On This Day – Jim Jeffries-Jack Finnegan And The Fastest Heavyweight Championship KO In History

By James Slater - 04/05/2020 - Comments

How great was heavyweight king Jim Jeffries? Born James Jackson Jeffries, “The Boilermaker” was an unbeaten heavyweight from 1895 to 1904. Heavyweight ruler from 1899 to 1904, Jeffries retired with a 19-0-2(16) ledger in the late summer of 1904, having beaten Bob Fitzsimmons (to take the title and then in a retention), James J. Corbett (also twice) and Tom Sharkey (twice) and Peter Jackson.

Jeffries retired having done it all, yet he was coerced, threatened even, to come back and take the prestigious title back from new ruler, the black and cocksure Jack Johnson. Jeffries, around six years past his best and having piled on a ton of weight, was no match for Johnson, being toyed with and then stopped in the 15th round on July 4th of 1910. His unbeaten record gone, Jeffries then retired for keeps.

But how more revered would Jim be today had he not be coerced, forced, to come back to fight Johnson? And another question – how would a fight between Jeffries and Johnson have gone had the two men both been fighting at their peak?

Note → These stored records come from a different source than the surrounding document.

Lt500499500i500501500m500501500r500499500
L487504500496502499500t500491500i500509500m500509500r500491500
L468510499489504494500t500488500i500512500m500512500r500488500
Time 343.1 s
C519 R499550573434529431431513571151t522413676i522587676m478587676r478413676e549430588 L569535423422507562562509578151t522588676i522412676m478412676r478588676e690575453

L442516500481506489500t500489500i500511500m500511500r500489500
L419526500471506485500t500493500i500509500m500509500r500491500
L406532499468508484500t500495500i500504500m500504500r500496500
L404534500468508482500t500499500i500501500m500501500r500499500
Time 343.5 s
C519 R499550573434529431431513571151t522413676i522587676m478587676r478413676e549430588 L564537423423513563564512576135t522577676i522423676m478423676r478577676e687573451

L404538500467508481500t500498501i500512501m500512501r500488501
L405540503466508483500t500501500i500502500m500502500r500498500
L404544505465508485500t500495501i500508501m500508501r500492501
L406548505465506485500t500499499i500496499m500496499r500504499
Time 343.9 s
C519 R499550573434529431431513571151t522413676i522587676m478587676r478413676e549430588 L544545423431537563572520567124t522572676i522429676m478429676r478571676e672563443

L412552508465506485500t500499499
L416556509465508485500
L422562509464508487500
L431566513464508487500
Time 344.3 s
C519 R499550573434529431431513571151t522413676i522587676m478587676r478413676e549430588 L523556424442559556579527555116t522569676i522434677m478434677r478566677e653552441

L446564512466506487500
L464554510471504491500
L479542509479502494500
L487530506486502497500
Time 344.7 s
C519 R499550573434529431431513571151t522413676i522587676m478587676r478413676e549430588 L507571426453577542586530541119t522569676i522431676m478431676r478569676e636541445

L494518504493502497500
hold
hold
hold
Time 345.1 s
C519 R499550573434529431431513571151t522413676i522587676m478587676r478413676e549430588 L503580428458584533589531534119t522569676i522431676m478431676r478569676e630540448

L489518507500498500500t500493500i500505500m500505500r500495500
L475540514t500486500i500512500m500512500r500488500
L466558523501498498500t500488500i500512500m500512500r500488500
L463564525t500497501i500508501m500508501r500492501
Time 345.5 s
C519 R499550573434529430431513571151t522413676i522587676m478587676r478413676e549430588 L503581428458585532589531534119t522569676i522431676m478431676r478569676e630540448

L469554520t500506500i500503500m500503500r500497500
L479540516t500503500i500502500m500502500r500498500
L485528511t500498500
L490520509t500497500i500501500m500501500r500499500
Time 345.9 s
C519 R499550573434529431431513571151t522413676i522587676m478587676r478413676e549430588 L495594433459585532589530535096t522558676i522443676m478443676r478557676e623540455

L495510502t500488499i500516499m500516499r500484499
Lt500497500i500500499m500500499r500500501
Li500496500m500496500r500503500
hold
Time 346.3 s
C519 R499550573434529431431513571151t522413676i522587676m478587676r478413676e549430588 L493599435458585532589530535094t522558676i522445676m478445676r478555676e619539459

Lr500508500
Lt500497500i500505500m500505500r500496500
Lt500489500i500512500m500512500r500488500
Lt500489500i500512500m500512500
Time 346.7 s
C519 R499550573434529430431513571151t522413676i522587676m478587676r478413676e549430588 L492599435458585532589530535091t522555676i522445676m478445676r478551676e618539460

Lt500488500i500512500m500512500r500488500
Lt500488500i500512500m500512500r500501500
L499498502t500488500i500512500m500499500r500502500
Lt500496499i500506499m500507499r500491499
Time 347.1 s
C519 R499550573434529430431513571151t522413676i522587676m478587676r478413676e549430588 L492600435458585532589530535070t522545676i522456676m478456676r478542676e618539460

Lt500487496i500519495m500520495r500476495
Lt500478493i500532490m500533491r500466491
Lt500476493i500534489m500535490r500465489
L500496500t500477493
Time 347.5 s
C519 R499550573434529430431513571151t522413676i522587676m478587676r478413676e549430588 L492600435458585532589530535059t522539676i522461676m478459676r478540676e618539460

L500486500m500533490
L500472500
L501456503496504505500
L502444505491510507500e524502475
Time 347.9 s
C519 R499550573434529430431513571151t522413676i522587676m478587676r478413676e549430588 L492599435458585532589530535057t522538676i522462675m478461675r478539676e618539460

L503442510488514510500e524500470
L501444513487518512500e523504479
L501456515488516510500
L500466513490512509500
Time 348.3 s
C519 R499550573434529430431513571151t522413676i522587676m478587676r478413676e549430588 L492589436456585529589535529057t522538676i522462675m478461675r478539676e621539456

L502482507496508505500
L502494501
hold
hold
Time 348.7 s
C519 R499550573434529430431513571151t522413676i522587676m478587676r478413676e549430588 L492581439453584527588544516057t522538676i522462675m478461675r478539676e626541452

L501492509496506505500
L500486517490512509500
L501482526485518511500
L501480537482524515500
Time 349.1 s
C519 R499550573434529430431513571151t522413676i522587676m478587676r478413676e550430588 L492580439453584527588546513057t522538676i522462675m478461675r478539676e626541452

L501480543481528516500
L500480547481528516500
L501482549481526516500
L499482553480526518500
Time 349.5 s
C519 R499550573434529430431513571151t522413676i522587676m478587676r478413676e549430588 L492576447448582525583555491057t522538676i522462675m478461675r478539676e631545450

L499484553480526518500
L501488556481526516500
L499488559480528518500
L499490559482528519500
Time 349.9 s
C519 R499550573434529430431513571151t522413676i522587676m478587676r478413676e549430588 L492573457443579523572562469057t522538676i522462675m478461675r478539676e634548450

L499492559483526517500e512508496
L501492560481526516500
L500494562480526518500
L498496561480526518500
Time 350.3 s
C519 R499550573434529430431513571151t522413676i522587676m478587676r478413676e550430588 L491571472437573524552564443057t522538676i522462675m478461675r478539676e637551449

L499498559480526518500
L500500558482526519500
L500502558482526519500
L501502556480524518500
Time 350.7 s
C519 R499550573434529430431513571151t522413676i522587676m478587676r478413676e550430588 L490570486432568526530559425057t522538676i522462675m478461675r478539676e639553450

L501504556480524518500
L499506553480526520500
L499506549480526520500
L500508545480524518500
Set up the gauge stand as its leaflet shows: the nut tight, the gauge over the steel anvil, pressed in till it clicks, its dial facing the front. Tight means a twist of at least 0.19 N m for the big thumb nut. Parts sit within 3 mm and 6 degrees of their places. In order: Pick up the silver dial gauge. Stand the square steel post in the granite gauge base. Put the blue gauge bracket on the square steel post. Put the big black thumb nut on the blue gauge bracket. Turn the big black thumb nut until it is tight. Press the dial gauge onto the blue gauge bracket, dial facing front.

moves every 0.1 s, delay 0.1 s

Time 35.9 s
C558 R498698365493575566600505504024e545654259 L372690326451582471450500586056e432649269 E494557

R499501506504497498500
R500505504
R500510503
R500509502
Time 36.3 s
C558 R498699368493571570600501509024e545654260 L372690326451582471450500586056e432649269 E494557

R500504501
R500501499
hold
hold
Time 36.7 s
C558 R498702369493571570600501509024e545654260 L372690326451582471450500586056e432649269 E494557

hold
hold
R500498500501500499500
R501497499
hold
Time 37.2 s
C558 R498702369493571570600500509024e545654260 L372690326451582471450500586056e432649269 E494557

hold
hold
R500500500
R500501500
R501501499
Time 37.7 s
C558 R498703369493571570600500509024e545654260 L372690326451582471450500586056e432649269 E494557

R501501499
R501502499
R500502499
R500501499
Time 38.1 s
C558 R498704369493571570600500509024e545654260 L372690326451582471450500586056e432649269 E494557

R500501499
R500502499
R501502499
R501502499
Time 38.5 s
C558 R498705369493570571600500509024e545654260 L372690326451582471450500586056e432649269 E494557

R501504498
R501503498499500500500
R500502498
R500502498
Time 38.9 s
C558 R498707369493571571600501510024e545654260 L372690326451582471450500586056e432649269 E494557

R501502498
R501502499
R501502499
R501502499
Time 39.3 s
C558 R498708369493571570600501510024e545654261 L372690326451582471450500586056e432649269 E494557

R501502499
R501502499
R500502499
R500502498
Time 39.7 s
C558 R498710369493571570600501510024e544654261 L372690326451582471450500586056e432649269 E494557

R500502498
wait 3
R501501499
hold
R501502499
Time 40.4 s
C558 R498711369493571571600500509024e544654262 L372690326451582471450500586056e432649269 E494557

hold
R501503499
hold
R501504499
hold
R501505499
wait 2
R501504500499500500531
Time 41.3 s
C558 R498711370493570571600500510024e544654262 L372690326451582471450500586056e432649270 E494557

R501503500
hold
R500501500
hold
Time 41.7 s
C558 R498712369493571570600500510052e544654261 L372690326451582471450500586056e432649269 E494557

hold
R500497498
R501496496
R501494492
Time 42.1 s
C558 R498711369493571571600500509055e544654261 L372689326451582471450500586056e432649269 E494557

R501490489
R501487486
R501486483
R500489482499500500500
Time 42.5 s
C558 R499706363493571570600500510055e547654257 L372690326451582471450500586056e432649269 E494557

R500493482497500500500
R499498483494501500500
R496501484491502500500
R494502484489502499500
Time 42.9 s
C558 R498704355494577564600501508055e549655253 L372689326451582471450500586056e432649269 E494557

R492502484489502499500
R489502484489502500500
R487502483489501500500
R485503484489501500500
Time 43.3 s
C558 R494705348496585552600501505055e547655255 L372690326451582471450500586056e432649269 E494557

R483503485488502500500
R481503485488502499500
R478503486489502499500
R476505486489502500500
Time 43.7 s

Another suitable question is: how on earth was a 180 pound John (Jack) Finnegan (to Jim’s strapping and solid 220) matched with the champ in Jeffries’ second title defence, in April of 1900? It was on this day 120 years ago, when Jeffries scored the fastest ever KO in a world heavyweight title fight (in lineal terms the record still stands today). Finnegan, no match for the champ, had lost his previous fight – to the tough Gus Ruhlin, who twice fought Jeffries – and he was known by two nicknames: “The Human Punching Bag,” and “The Pittsburgh Stogie.”

55 seconds after hearing the first bell, Finneghan, the same age as the champ at 25, was knocked out by Jeffries. A tune-up for Jeffries’ big fight with Corbett in May and nothing more, the Finnegan “challenge” was much maligned. Today it’s a mystery how the fight was ever allowed to take place. Finnegan, a popular brawler in his home town of Pittsburgh, perhaps holds the distinction of being the most inept and undeserving world heavyweight title challenger of all-time.

Sadly, after boxing just twice more after going out fast against Jeffries – boxing a draw and then winning his final bout by KO – Finnegan was dead two years later, at the age of just 27.

A most curious case in heavyweight championship history.